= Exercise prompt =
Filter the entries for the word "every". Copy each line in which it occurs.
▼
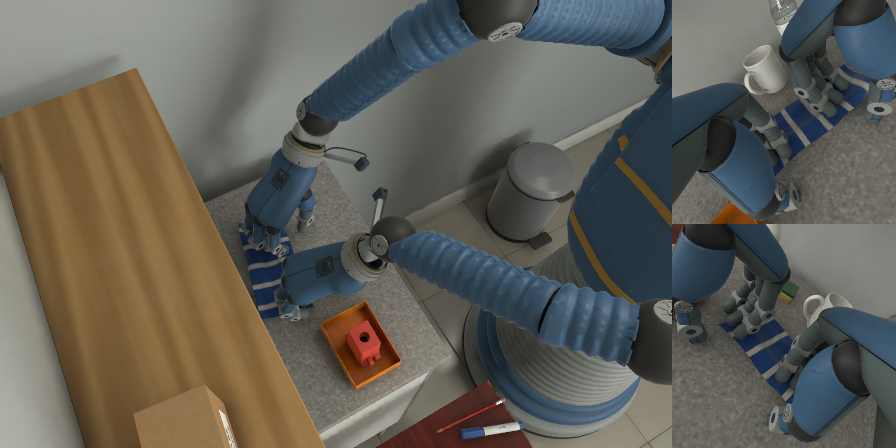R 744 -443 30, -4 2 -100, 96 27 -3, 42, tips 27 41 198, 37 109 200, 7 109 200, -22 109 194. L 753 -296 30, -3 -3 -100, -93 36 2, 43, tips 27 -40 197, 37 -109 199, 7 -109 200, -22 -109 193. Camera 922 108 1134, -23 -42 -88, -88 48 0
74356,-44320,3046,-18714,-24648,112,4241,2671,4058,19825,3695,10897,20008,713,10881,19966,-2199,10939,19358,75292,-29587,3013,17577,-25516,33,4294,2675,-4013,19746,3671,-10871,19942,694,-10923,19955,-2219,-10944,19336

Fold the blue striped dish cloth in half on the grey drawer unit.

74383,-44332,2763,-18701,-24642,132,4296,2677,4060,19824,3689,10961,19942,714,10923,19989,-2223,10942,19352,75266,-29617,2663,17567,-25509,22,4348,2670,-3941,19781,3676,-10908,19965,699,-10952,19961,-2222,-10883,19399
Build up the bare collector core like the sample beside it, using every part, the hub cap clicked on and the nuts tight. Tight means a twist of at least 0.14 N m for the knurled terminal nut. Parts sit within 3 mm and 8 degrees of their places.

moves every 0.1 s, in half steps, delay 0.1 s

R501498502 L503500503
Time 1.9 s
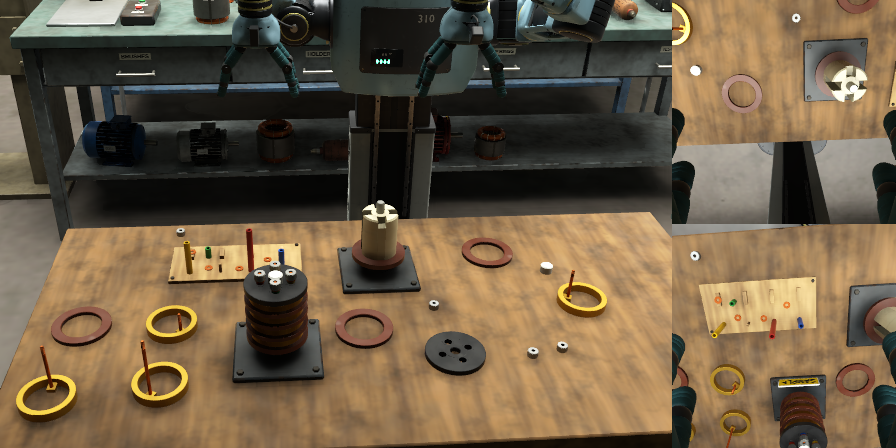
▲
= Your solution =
Build up the bare collector core like the sample beside it, using every part, the hub cap clicked on and the nuts tight. Tight means a twist of at least 0.14 N m for the knurled terminal nut. Parts sit within 3 mm and 8 degrees of their places.
moves every 0.1 s, in half steps, delay 0.1 s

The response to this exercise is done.